Nonlinear Constitutive Model for Concretes at Early Ages Considering the Hydration Reaction
Publication: Journal of Engineering Mechanics
Volume 149, Issue 2
Abstract
Hygro-thermal and hydration behaviors exist in concretes at early ages, which inevitably affect their mechanical properties. Accompanying water consumption in the concrete, there are several irreversible thermodynamic processes, including hydration heat production and strength growth. By considering coupled deformation, heat conduction, and a hydration reaction, a thermodynamically consistent continuum theory is developed for concrete at early age. At first, to satisfy the dissipation inequality, the energy dissipation caused by these irreversible processes can be tentatively described by introducing a hydration extent , so that a hydration kinetic equation considering the temperature and stress effects is established by linking the reaction rate with the concentrations of reactants.

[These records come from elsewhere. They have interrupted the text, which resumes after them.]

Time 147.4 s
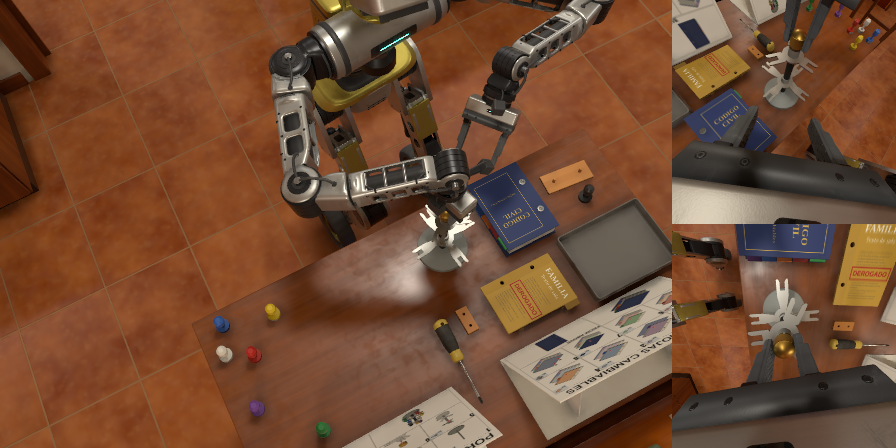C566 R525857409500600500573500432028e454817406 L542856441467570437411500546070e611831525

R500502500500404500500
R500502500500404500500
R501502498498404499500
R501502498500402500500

Compared to the Arrhenius linear relation between the reaction rate and chemical affinity, this nonlinear hydration kinetic equation is applicable to complex hydration reactions. Then, a fully coupled nonlinear constitutive model is constructed to interpret the thermo-chemical-mechanical interactions, whose numerical implementation is generated in commercial software ABAQUS using UEL (user-defined element) subroutines. Particularly, the model is used to predict the evolution of elastic modulus and temperature of two kinds of concretes under adiabatic testing: ordinary concrete (OC) and high performance concrete (HPC), which shows good agreement with experimental results. Furthermore, some examples are numerically studied to illustrate the interactions among mechanical deformation, hydration reaction, and heat conduction in concrete at early ages.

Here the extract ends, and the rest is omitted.